Martinetz, Thomas;Gewehr, Jan E.;Kim, Jan T. - A Statistical Learning Approach to Predicting Protein-DNA-Binding Sites

ECCB 2002 Poster sorted by: Author | Number

Next | Previous poster (in order of the view you have selected)

Title: A Statistical Learning Approach to Predicting Protein-DNA-Binding Sites	P100
Martinetz, Thomas; Gewehr, Jan E.; Kim, Jan T. kim@inb.uni-luebeck.de Institut für Neuro- und Bioinformatik, Universität zu Lübeck

Predicting the bindings sites of DNA binding proteins is a highly relevant task in bioinformatics. For example, the bindings sites of transcription factors are key elements of regulatory networks and determine the location of genes on a genome. Usually, for a given DNA binding protein, only a few binding sequences are known experimentally. The task then is to deduce the global binding characteristics of the protein based on these few examples. A widespread approach is the so-called Position-Weight-or Profile-Matrix (PM) [1]. A PM for binding sites of length L is a 4 x L matrix. It is used for scoring words of length L within genomic sequences. Positions of high scoring words, i.e. where the score exceeds a threshold value S_min, define the potential binding sites detected by the PM.

The PM can be interpreted as a linear classifier (binding word class/non-binding word class) within the space of sequence words, with the profile of the experimentally verified binding sites determining its parameters. To demonstrate this, a PM p can be represented as a 4*L-dimensional vector by conceptually concatenating the L columns of the PM. Likewise, a sequence word w, which is to be assessed using the PM, can also be represented as a 4*L-dimensional vector by concatenating L 4-tuples which correspond to the L bases in w. In each 4-tuple, three components are 0 and one component, corresponding to the base in w, is 1. For example, the word "GAT" would be represented by w = (0, 0, 1, 0, 1, 0, 0, 0, 0, 0, 0, 1). It is easy to show that the vector representations of all words of length L are homogeneously distributed on a 3*L-dimensional hypersphere around their center of gravity <w>.

The linear classification defined by p and S_min is a separation of sequence words according to whether they satisfy

S(w) = p * w >= S_min (1)

This inequality slices a segment off the 3*L-dimensional hypersphere; the words on the surface of this cap are those classified as binding words.

In this contribution a novel approach called Binding-Matrix (BM) is introduced. As the PM the BM realizes a linear classification, but in contrast to the PM approach the classifier (matrix) is now determined by maximum likelihood estimation. As a point of departure, it is noted that the transcription factor itself also performs a classification on the set of words with length L: If the binding energy of the factor to a word w exceeds a certain threshold E_min, the word is a binding word. It is well established that in very good approximation, each base pair in a word contributes to the binding energy independently of the other base pairs [2]. Thus, within the framework of vector representations, the classification performed by a transcription factor is defined by

E(w) = e * w >= E_min (2)

where e is a matrix / vector whose components are the position specific binding energy values.

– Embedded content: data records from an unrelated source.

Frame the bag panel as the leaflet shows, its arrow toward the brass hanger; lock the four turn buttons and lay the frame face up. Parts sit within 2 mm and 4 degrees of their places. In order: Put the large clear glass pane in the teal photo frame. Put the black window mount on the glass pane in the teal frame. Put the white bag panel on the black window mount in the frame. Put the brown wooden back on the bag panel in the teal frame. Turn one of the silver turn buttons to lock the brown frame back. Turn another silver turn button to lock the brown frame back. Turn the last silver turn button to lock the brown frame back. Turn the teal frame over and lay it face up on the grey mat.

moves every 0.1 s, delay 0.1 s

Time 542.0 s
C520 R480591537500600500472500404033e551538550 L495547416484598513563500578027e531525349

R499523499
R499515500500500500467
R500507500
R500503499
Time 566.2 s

The small set of experimentally determined binding words can be considered as a random sample drawn from the words that satisfy (2). The BM is the maximum likelihood estimation of e. It can be shown that in the 4L-dimensional space in which the 3*L-dimensional hypersphere is embedded, the maximum likelihood estimation is the plane which cuts off the smallest possible sphere segment which still contains all data points, i.e. all experimentally determined binding words. This is sketched in Fig. 1.

Generally, the BM is not identical to, or linearly dependent on the PM. They both converge towards e when the entire set of binding words is provided as training data, but may vary substantially if the training data consists of a small subset of all binding words. The BM can efficiently be computed by convex optimization from training data (i.e. from a set of experimentally determined binding words).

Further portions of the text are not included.